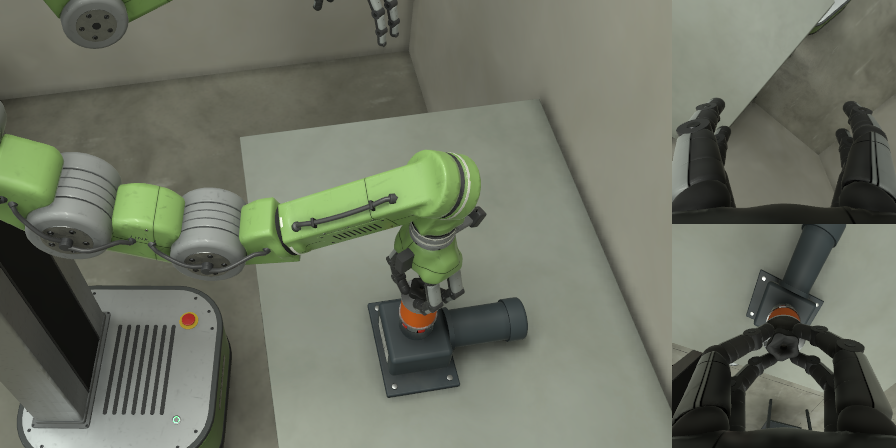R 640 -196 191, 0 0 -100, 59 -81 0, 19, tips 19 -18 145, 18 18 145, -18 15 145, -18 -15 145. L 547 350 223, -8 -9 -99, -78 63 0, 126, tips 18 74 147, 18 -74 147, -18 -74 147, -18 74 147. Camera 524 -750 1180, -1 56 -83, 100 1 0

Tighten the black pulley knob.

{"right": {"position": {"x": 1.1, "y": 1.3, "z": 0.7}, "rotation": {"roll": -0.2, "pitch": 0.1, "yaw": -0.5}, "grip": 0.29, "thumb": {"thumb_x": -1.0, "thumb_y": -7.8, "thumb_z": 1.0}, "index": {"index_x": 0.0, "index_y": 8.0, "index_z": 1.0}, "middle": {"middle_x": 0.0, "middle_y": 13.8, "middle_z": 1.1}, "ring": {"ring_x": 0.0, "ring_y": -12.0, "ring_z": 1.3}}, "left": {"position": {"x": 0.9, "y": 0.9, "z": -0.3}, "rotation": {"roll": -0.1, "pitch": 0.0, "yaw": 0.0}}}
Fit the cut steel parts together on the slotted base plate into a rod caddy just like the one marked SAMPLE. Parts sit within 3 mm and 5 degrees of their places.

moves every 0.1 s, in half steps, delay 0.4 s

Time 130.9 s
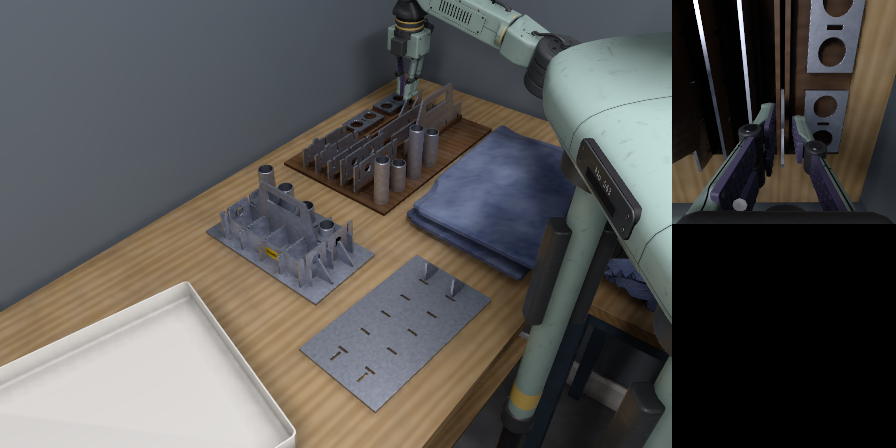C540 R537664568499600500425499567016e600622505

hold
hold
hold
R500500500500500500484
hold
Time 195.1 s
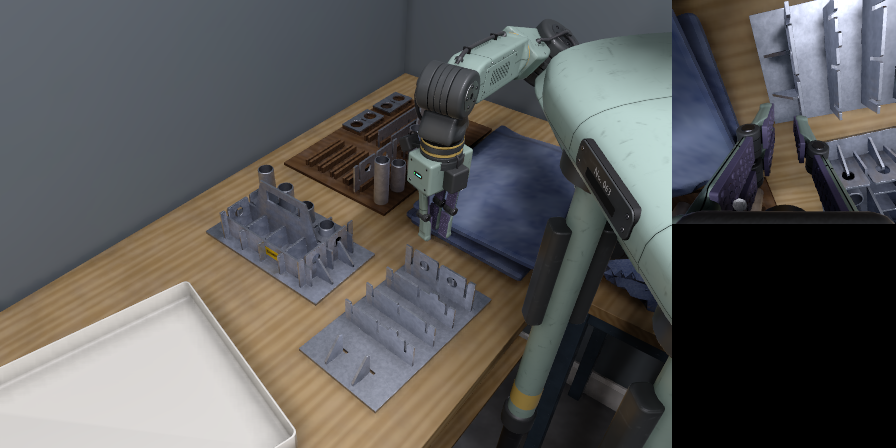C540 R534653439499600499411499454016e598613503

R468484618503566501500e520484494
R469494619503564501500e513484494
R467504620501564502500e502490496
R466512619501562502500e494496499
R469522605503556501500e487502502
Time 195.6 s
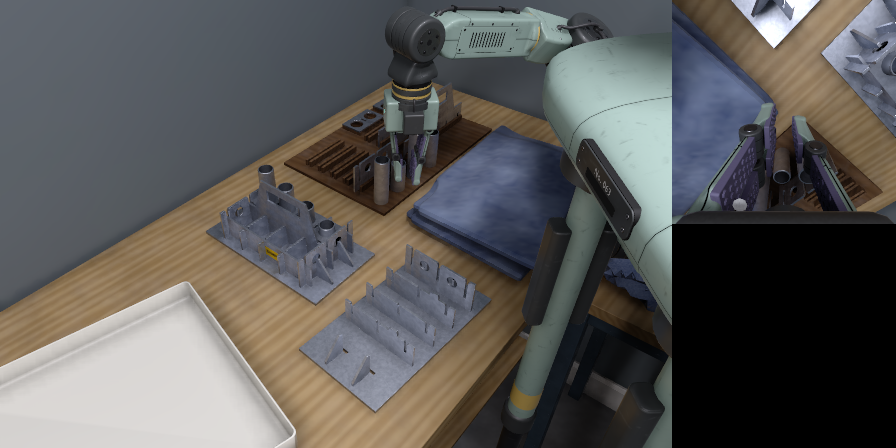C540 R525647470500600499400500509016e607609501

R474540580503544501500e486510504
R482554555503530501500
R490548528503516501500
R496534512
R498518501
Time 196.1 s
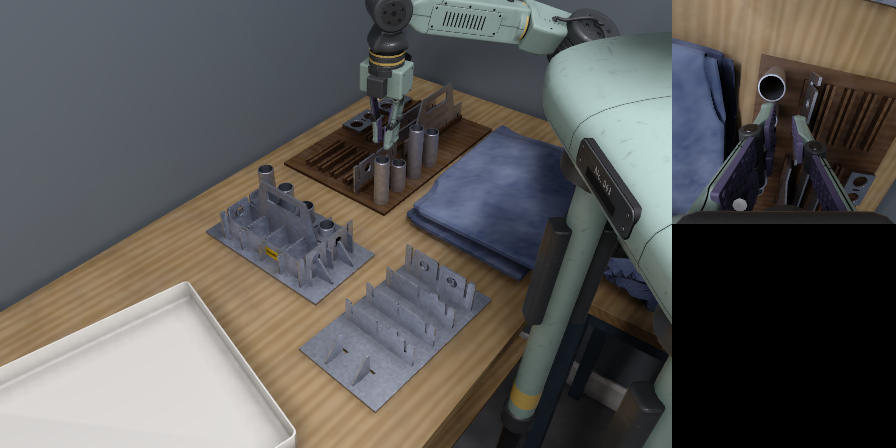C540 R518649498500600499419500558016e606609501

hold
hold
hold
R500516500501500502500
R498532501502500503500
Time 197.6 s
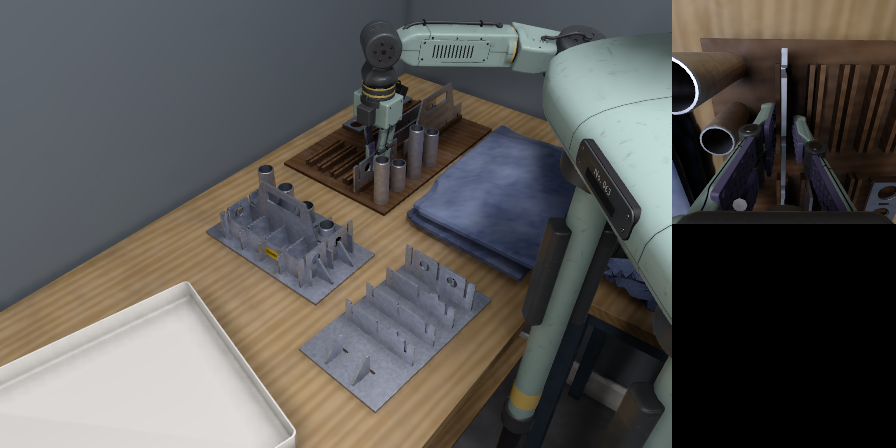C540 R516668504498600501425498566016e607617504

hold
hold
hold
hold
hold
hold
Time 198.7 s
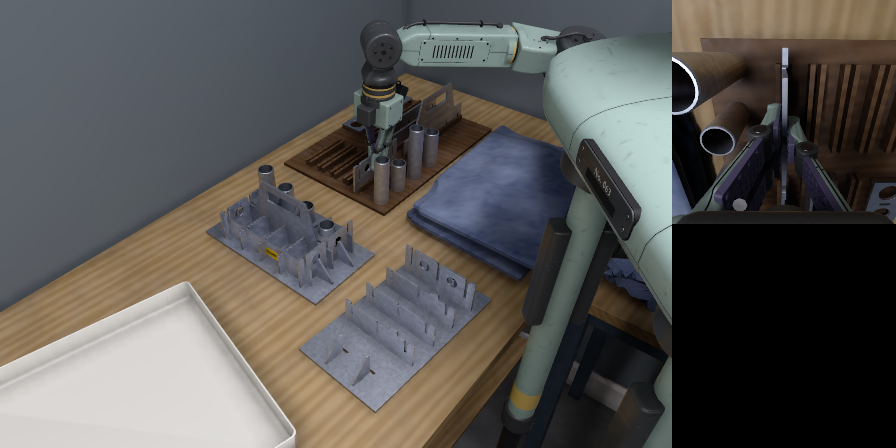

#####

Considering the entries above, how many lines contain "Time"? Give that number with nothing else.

6